Recent measurements of inertial particles in isotropic turbulence (Hammond & Meng, J. Fluid Mech., vol. 921, 2021, A16) revealed surprising extreme clustering of particles at near-contact separations ...$(r)$, whereby the radial distribution function, $g(r)$, grows from $O(10)$ to $O(10^3)$ with a $(r/a)^{-6}$ scaling (where $a$ is the particle radius), and a surprising upturn of the mean inward particle-pair relative velocity (MIRV). Hydrodynamic interactions (HIs) were proposed to explain the extreme clustering, but despite predicting the correct scaling $(r/a)^{-6}$, the HI theory underpredicted $g(r)$ by at least two orders of magnitude (Bragg et al., J. Fluid Mech., vol. 933, 2022, A31). To further understand the extreme clustering phenomenon and the relevance of HI, we characterize $g(r)$ and particle-pair kinematics for Stokes numbers $0.07 \leq St \leq 3.68$ in a homogeneous isotropic turbulence chamber using three-dimensional (3-D) particle tracking resolved to near–contact.

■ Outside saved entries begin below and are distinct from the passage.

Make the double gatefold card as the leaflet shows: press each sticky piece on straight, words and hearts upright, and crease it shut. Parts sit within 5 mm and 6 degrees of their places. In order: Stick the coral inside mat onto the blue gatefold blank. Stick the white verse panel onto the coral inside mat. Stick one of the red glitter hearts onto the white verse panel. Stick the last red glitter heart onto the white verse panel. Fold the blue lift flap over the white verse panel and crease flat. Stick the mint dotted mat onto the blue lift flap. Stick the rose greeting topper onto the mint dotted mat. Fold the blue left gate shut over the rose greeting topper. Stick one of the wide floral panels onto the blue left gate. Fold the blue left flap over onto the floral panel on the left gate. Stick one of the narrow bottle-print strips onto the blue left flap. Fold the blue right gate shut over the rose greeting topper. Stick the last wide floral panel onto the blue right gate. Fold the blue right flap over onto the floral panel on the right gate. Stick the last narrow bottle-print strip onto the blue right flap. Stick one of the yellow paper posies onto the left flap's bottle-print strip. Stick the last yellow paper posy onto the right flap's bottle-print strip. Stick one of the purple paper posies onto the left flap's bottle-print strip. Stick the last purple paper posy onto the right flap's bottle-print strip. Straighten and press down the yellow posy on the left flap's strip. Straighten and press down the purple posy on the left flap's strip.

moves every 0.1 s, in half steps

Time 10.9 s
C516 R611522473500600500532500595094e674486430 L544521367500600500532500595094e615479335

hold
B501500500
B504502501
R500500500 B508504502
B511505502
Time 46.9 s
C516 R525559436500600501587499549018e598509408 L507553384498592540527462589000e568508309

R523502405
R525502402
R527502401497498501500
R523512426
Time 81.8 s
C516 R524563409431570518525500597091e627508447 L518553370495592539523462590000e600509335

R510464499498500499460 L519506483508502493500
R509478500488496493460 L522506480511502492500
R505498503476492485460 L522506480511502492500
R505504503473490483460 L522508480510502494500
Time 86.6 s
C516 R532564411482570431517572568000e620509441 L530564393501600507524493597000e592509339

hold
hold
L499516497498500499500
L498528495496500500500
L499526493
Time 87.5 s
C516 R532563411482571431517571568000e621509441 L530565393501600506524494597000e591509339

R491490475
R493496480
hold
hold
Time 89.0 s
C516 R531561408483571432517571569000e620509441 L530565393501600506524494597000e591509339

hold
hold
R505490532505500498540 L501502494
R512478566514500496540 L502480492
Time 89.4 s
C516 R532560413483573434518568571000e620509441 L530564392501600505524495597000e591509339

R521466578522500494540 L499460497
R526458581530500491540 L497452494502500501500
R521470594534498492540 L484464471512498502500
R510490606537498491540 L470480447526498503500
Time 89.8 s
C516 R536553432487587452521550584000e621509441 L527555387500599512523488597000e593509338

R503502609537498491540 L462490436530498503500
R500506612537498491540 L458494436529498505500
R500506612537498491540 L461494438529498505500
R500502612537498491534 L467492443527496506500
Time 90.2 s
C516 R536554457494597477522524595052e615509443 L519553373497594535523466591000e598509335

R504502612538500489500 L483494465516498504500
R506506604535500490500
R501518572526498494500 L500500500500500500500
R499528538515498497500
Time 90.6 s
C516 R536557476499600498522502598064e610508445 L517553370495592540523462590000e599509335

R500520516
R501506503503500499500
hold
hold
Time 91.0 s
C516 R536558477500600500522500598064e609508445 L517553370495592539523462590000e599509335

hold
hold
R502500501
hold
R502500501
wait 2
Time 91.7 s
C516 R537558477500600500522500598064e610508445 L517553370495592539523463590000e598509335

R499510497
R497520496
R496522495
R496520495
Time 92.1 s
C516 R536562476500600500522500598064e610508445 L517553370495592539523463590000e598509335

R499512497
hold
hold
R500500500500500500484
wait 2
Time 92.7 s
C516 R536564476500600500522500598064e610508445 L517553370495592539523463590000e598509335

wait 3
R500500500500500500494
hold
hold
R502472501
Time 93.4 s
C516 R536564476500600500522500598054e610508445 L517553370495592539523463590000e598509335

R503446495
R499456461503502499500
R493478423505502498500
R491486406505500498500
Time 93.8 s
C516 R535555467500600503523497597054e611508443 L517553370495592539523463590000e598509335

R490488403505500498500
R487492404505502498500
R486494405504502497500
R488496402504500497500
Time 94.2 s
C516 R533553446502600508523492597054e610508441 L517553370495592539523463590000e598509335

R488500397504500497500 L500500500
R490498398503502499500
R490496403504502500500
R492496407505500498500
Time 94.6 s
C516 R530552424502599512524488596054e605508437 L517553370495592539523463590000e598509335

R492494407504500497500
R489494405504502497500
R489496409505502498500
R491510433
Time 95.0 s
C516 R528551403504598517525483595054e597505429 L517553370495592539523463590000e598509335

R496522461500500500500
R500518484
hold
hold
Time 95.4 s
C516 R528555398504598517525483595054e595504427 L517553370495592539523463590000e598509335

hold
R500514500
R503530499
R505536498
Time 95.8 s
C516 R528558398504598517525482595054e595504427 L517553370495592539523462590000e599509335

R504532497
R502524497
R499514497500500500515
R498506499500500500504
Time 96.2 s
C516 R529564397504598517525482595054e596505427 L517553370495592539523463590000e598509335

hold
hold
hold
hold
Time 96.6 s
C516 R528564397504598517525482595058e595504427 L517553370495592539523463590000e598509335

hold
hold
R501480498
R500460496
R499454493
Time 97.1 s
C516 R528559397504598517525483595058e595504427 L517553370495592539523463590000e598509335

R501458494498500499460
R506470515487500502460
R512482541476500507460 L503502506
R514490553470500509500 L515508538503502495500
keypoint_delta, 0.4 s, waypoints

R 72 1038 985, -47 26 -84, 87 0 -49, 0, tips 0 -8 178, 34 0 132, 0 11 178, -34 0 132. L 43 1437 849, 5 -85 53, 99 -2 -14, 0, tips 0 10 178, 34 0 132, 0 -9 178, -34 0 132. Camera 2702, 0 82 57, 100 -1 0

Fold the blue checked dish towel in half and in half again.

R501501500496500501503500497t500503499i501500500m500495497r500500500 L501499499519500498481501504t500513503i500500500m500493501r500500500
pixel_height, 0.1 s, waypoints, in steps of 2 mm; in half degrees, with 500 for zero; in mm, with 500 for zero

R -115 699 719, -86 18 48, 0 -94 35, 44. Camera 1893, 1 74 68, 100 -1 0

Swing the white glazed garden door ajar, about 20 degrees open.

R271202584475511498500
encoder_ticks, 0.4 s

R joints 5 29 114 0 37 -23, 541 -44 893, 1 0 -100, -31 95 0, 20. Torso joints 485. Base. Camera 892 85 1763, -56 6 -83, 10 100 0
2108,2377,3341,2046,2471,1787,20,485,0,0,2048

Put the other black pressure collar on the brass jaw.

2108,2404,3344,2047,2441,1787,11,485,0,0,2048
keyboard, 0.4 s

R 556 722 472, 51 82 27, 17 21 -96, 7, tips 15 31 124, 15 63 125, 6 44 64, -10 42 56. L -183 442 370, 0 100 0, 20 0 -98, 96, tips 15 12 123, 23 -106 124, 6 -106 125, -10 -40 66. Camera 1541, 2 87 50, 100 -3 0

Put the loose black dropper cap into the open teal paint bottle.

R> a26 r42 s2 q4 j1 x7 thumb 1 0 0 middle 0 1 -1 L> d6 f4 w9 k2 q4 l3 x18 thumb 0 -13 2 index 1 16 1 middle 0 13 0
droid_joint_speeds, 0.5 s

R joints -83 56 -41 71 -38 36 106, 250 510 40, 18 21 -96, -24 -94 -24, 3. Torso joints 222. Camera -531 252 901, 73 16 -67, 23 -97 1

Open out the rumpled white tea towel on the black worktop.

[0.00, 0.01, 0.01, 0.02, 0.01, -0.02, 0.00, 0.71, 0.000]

A drift–diffusion equation governing $g(r)$ is presented to investigate the kinematic mechanisms of particle pairs. Measurements in all 24 conditions show that when $r/a\lessapprox 20$, extreme clustering consistently occurs, scaling as $g(r) \sim (r/a)^{-k}$ with $4.5 \leq k \leq 7.6$, which increases with $St$. Here $g(r)$ varies with $St$, particle size, density and polydispersity in ways that HI cannot explain. The extreme clustering region features an inward drift contributed by particle-pair turbophoresis and an inward radial relative acceleration. The latter indicates an interparticle attractive force at these separations that HI also cannot explain. The MIRV turns upward when approaching the extreme clustering region, opposite to direct numerical simulation predictions. These observations further support our previous assessment that extreme clustering arises from particle–particle interactions, but HI is not the main mechanism.